UK Prime Minister Gordon Brown said the other day he was "very, very annoyed" with the executives of RBS and Northern Rock. Congressional committee members gave the CEOs of the eight taxpayer bailout-funded banks a solid tongue-lashing … and nothing changed.

Take … them … out! Take them over! Wipe out the shareholders, protect depositors and clients, get rid of all those indispensable bankers and see how quickly it all turns around. This is President Obama's internal 'Bay of Pigs' moment. Act decisively. Act now. Follow through. Get in and out of the business quickly. Start it all over under with a brightly painted sign, "under new management".

The government should not own or run banks for any period of time, spend weeks in Congress tipping their hand or debating over whether we should all have a Kumbaya moment over this or listen to banker excuses for another year.
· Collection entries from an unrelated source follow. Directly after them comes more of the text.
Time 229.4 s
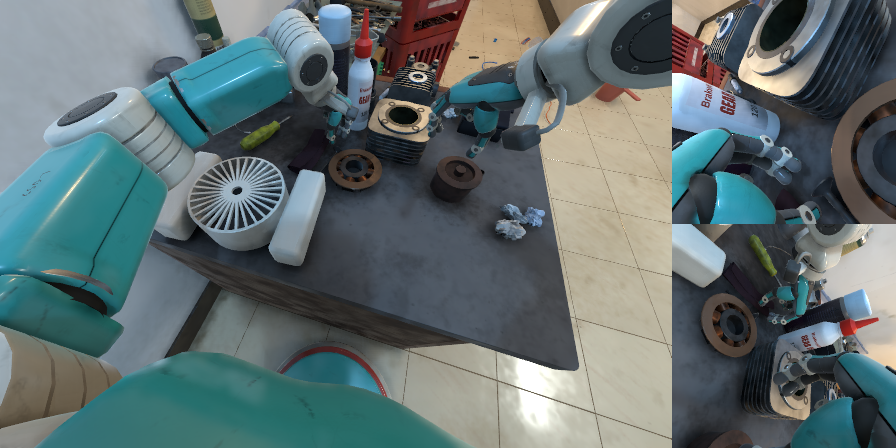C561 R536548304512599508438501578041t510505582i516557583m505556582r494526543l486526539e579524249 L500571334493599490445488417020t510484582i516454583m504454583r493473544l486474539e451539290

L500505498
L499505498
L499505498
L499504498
Rather, they should isolate the toxic assets, sell them all off at a profit, clean house and pay down the taxpayer debt in this sector.
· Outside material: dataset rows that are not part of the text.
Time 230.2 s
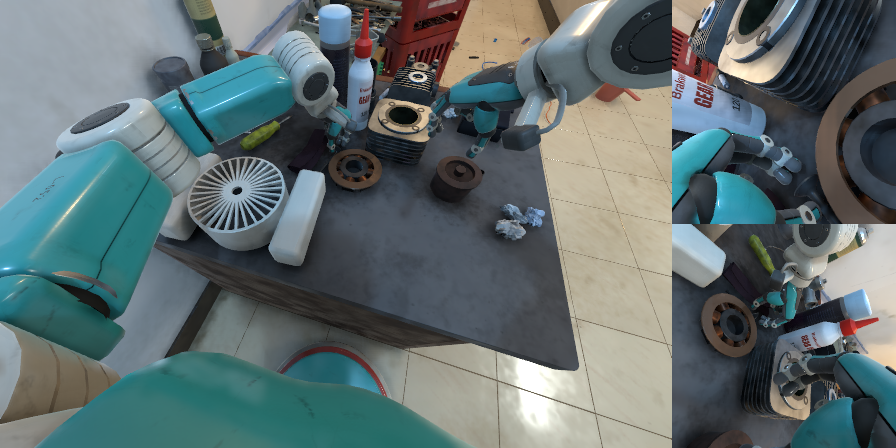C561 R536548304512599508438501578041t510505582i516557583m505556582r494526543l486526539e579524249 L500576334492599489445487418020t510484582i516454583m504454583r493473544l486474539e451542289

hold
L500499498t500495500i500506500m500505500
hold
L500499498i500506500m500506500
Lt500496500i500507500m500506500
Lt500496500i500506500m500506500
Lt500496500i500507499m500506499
That is change we can all believe in!

Why do this now? Because there exists a very real and arrogant banking oligarchy in both the UK and USA. It is here, at the very top of the very biggest, where there is no fear. They thumb their noses at everyone else because they have bought and paid lawmakers to do their bidding and insinuated themselves into halls of power and legislation writing process that controls these banks and … they think they are in control and got away with it. It's time Mr President and Mr Prime Minister to send a crystal clear message and hit them where everyone else is hurting, in the pocketbook.

Do that Mr Brown and David Cameron is an afterthought in history. Do that Mr President and the Republican Party, already on life support, has the plug pulled. It is the one unilateral action you can both take without listening to the bloviators.
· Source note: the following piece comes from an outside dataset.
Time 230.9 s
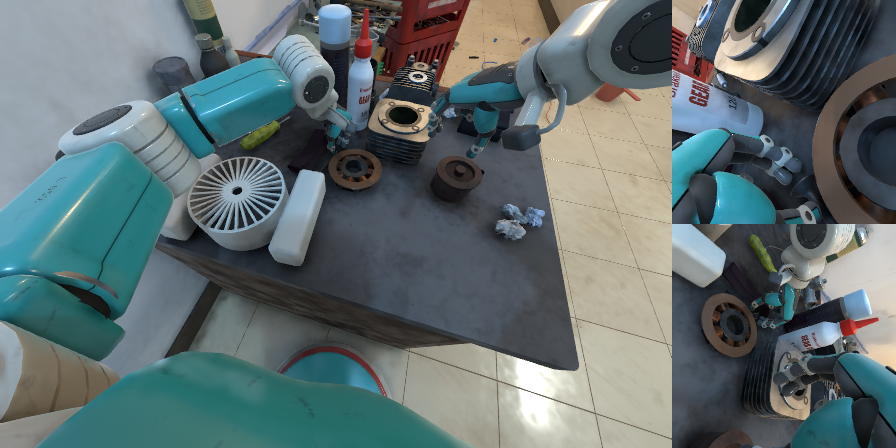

What do these bankers do instead, they laugh at us all. $18 billion in bonuses, pshaw, their attitude: "what are they gonna to us? Nothing! Why? Because we own them and their future once they leave public service." Keep them blithely thinking that then assemble the accounting Special Ops SEALS and act! You don't need Congress or bipartisanship to do this, just the will.

Mr President, you and Secretary Geithner have but one chance to junk the system, assure everyone their money is safe, close it down and reopen the next Monday.

Then perhaps the New York member of Congress who asked Tim Geithner if the CEO of Goldman Sachs - who earned a nine-figure income before taking $10 billion dollars in tax-payer bailout money - should have been fired, will finally be able answer his own question.

Yes and we, the people, did it!

Then we can talk about ways and means of criminal prosecution, global asset freezes, forfeitures and seizures, something you do very well to both Internet gaming executives and rogue nation states. You can also do it to these jokers.

Double dare ya!

_____

Denis Campbell is a US journalist based in the United Kingdom. He contributes to newspapers and magazines, is a BBC Radio election commentator and publishes the daily e-magazine The Vadimus Post from the Latin Quo Vadimus - where are we headed and do we know why?